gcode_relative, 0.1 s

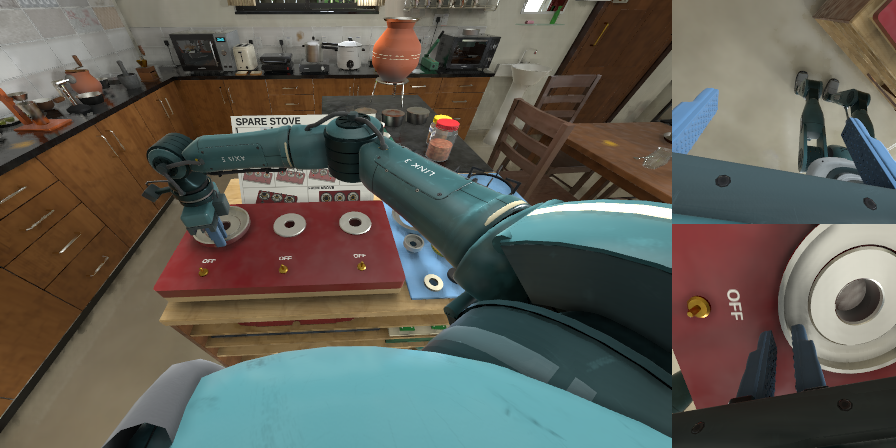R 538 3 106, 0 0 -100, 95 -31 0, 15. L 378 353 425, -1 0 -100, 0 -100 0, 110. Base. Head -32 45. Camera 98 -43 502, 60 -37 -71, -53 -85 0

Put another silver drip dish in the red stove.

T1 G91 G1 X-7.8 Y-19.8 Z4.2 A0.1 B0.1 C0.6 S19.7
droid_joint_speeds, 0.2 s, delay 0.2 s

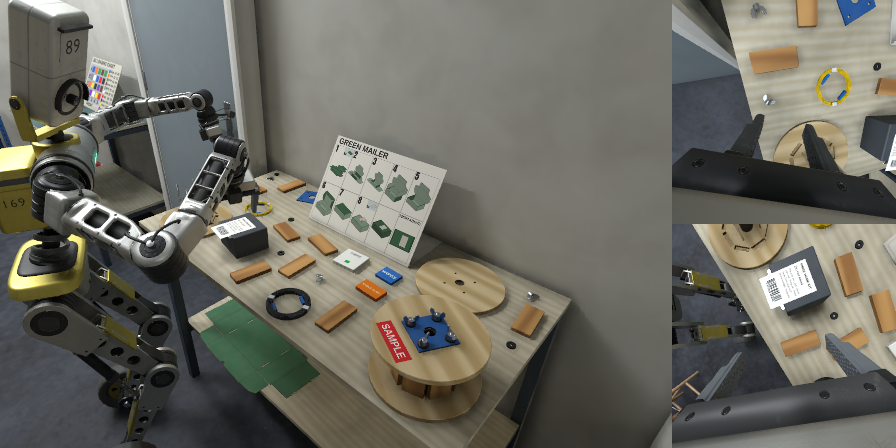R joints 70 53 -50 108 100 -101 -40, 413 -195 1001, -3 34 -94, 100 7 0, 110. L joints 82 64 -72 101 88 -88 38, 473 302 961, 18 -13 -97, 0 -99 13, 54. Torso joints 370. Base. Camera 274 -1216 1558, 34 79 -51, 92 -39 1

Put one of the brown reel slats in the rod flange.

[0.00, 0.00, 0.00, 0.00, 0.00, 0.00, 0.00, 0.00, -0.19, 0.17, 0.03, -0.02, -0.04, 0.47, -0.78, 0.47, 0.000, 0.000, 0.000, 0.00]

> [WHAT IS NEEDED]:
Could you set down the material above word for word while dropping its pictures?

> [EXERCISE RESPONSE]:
gcode_relative, 0.1 s

R 538 3 106, 0 0 -100, 95 -31 0, 15. L 378 353 425, -1 0 -100, 0 -100 0, 110. Base. Head -32 45. Camera 98 -43 502, 60 -37 -71, -53 -85 0

Put another silver drip dish in the red stove.

T1 G91 G1 X-7.8 Y-19.8 Z4.2 A0.1 B0.1 C0.6 S19.7
droid_joint_speeds, 0.2 s, delay 0.2 s

R joints 70 53 -50 108 100 -101 -40, 413 -195 1001, -3 34 -94, 100 7 0, 110. L joints 82 64 -72 101 88 -88 38, 473 302 961, 18 -13 -97, 0 -99 13, 54. Torso joints 370. Base. Camera 274 -1216 1558, 34 79 -51, 92 -39 1

Put one of the brown reel slats in the rod flange.

[0.00, 0.00, 0.00, 0.00, 0.00, 0.00, 0.00, 0.00, -0.19, 0.17, 0.03, -0.02, -0.04, 0.47, -0.78, 0.47, 0.000, 0.000, 0.000, 0.00]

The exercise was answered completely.